Integration with H3K4me3 and H3K27ac
Differential analysis results for H3K4me3 and H3K27ac data from 18-week-old and one-year-old children were obtained from Uchiyama et al [35] and Kupkova et al [36] respectively. These results show association of the H3K4me3 and H3K27ac peaks with a child’s ΔHAZ (18wk) score for 18-week-old-children and ΔHAZ (1 year) score for one-year-old children. Significantly affected regions were considered those with padj < 0.05. Regions were extracted from the result tables and converted to BED files. Overlaps with H3K9me3 regions from this study were found with the bedtools (v2.26.0) [57] intersect function with parameter -wao (to report original regions instead of just intersections). Proportions of overlaps were calculated as the ratio between an overlap and the size of a given region.

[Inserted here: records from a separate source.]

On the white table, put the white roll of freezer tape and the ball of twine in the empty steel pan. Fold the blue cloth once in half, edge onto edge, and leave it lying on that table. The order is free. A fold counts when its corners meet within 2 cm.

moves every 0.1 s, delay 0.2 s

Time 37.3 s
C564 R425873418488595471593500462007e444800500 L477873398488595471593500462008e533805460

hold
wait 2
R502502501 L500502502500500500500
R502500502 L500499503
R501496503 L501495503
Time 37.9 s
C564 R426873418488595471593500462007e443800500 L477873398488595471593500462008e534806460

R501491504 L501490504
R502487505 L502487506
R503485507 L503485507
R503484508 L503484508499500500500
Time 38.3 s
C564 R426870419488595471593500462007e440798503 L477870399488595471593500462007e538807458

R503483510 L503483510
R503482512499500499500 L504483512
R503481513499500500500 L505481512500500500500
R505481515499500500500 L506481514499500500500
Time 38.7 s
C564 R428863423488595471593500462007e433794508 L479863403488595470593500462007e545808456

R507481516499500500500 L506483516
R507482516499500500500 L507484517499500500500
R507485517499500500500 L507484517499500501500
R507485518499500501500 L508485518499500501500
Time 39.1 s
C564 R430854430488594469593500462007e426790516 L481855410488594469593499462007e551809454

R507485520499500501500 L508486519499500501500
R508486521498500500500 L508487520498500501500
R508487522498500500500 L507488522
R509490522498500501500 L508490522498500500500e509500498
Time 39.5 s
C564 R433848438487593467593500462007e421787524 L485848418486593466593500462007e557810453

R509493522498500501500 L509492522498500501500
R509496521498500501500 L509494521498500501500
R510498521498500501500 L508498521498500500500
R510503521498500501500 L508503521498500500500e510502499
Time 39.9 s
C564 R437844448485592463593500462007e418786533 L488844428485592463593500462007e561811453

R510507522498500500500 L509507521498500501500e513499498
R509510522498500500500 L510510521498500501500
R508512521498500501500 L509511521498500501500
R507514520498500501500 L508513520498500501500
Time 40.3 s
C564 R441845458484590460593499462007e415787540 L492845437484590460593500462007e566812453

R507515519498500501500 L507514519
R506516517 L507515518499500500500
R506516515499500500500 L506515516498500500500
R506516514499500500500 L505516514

Gene set enrichment analysis of overlaps was done as described in the “Relationships between H3K9me3 in mothers and children” section above and histone mark / DBF enrichment analysis was performed as described in the “Functional annotation of children’s H3K9me3 regions” section above. The userUniverse in LOLA was set to overlaps between H3K9me3 and all upregulated H3K4me3 regions in one-year-old stunted children for H3K4me3 analysis, and to overlaps between H3K9me3 and all downregulated H3K27ac regions in one-year-old stunted children for H3K27ac analysis. For H3K27ac, only highly significant enrichments (padj < 0.001) were reported due to the large number of enriched histone marks and DBFs.
Additional tools used
Tidyverse package (1.3.1) [89] was used to process data in R. Figures were assembled with Inkscape (1.0.2) [90], Illustrations were created with BioRender [91], and icons were obtained from the Noun Project [92].